Premier partenaire commercial de la Russie, l’Allemagne est également l’interlocuteur privilégié de Moscou dans le bras de fer qui se joue sur le dossier ukrainien. Or, ces derniers jours, les dirigeants allemands ont multiplié les mises en garde à l’encontre de l’hôte du Kremlin.

La Russie s’expose à des conséquences économiques et politiques «énormes» si elle ne s’engage pas dans des négociations constructives pour résoudre la crise ukrainienne, a averti Angela Merkel jeudi lors d’une allocution télévisée. «Si la Russie poursuit sur sa trajectoire des dernières semaines, ce ne sera pas seulement une grande catastrophe pour l’Ukraine, a lancé Mme Merkel lors de cette allocution télévisée à travers le pays. Cela causera des dommages énormes à la Russie, autant économiquement que politiquement», a-t-elle déclaré.

Le referendum sur le rattachement de la Crimée à la Russie, qui aura lieu dimanche, pourrait ouvrir la voie à des sanctions « rapides ». Jusqu’à présent, les Européens s’en sont tenus à des sanctions diplomatiques en boycottant les Jeux Paralympiques de Sotchi ainsi que les travaux préparatoires du sommet du G8 prévu dans cette même ville au mois de juin. Hier cependant une première sanction économique est tombée : l’Organisation de coopération et de développement économiques (OCDE) a suspendu le processus d’adhésion de la Russie. D’autres pourraient suivre comme le gel d’avoirs russes par les pays européens.

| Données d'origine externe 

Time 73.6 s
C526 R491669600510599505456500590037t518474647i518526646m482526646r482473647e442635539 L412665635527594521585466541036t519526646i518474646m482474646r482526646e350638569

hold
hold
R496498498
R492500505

Cette perspective est loin d’enchanter les marchés. Depuis un mois le Dax a perdu 7% de sa valeur tandis que la bourse de Moscou a lâché 21%. L’institut de recherche Oxford Economics estime qu’une guerre économique entre l’Union européenne et la Russie se traduirait par une hausse des prix du gaz de 15% en Europe. L’impact sur le PIB de la zone euro ne serait pas négligeable. Mais la Russie serait encore plus affectée, les sanctions pouvant entraîner une chute du rouble, un regain d’inflation et une baisse du PIB de plus de 5% d’ici fin 2015, selon cette estimation. Avec 6000 entreprises implantées en Russie, l’Allemagne est en première ligne parmi les pays européens. A titre de comparaison le CAC 40 n’a cédé que 2,5% sur un mois.